Hacker News new | ask | show | jobs
by beoberha 493 days ago
I don’t think this is a particularly well written article, but I sort of agree with the sentiment. Basketball just isn’t THAT complex and the talent pool is homogenous enough that most teams can find these archetypes and build rosters that get you to the playoffs.

That said, trends are cyclical. Look at the role of the running back in the NFL. There will always be outlier players like Shaq who will buck the trends and exploit matchups.

2 comments

“The NBA talent pool is homogenous” is the new worst hn take I’ve seen.

If “most teams can build rosters that get to the playoffs” is true it’s only because the NBA playoffs are so big. I’d assume it’s false based on any interpretation of “can build” you pick.

Realistically only a handful of teams compete for a championship in any given span of years.

> most teams can find these archetypes and build rosters that get you to the playoffs

Not really, it's still 16/30 (I don't like playoff formats btw, so American).

My country of Smugistan solved playoff problem years ago. Very simple: every Smugball team makes playoffs. If Americans and Europeans weren't so far behind Smugistanian education system, they would have figured it out too.
It's not about being smug:

1) playoff format rends 6 months of games not very important, the biggest difference is in your seeding. That's..all?

2) another way it makes the previous 6/7 months pointless is that your entire season is based on a single set of games. You can be the best team in the league by far, but then if one player gets injured or you're out of form or unlucky it's over

I just don't like leagues with a playoff system, you either have a league or you have a round robin, both seem directed toward squeezing tv rights, not awarding the best team of a season.

Most sports pretty much have a playoff system to a greater or lesser degree.

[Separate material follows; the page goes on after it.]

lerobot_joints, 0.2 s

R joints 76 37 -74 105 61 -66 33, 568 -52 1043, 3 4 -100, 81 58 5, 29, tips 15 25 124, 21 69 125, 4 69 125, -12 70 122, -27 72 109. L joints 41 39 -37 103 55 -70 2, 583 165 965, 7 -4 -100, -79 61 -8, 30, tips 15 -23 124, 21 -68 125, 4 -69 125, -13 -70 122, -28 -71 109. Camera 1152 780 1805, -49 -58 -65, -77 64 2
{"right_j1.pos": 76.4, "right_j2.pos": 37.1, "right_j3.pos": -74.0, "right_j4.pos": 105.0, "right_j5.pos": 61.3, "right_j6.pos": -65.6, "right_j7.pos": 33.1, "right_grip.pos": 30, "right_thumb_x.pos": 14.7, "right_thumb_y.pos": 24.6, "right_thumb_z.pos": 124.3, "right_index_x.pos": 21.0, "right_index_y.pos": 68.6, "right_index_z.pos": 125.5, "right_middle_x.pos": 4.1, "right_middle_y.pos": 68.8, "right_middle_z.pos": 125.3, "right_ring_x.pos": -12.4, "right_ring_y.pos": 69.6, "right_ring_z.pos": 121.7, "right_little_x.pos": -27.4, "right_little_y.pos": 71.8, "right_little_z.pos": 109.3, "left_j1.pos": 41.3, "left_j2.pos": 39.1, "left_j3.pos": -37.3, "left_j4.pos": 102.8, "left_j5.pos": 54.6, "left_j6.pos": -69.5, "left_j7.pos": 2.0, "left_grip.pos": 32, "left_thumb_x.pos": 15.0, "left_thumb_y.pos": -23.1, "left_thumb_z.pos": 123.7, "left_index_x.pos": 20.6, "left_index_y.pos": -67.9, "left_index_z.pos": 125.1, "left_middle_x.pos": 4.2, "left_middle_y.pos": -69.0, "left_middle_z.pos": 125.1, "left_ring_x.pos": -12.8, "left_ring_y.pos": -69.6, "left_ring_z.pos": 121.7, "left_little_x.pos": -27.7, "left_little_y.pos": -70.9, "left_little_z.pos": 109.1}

That said, basketball has pretty much always been one of the major US sports that can rely on a fairly small number of really good players and the rest don't matter nearly as much. Stars (pitchers, QBs, receivers, etc.) matter elsewhere but probably not individually as much as they do in basketball.

the most popular sport on the planet - soccer - doesn't have playoffs anywhere except USA
There are multiple independently organized tournaments, e.g. FA Cup, Coppa Italia, Champions League, Europa League, World Cup, etc.

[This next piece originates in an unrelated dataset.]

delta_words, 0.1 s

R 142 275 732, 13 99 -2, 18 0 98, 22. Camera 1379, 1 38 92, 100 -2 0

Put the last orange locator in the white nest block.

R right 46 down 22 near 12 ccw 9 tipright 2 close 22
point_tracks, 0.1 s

But it’s true that the lack of a tournament which determines the league champion makes regular season games much more meaningful and exciting!

That's not true I'm afraid:

The German Bundesliga has a playoff to see which of the 16th team in tier 1 or the 3rd team in tier 2 goes into tier 1 next year

The English Championship (tier 2) has a tournament of four teams (placed 3rd-6th) to determine who goes up into the Premier League. The final of this is known as the richest game in football, worth £120m+ to the winner.

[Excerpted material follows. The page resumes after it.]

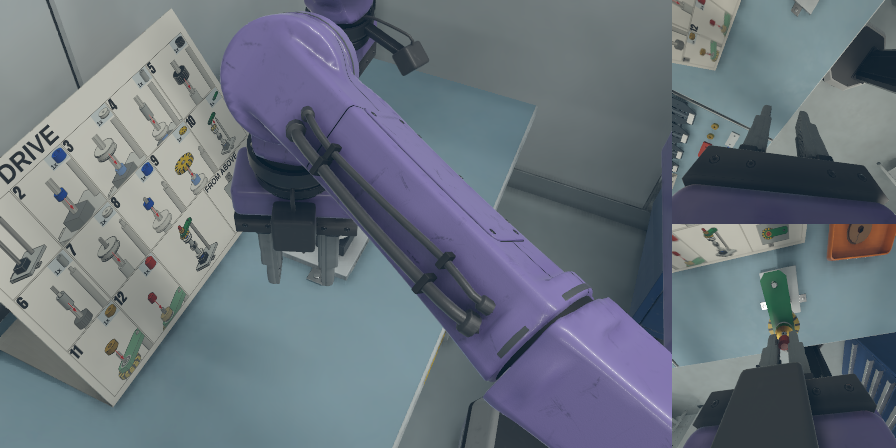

It could also be argued that the new UEFA Champions League format is a US-style playoff system. Maybe the old format too now I think of it.

I mean there's the World Cup though that's a bit different. The US (or US + Canada) is big enough that having large leagues of top-level teams makes some sense to have playoffs.
>My country of Smugistan solved playoff problem years ago. Very simple: every Smugball team makes playoffs.

Not that I disagree with the intent/target of your sarcasm, but there are US leagues where every team makes the playoffs. The Pac-12 did this with its conference tournament for most of its history, for example. One can argue that such is the logical conclusion of separately rewarding the winner of the regular season and tournament.

Ah, just like the Participation Trophy Bowl games in early December.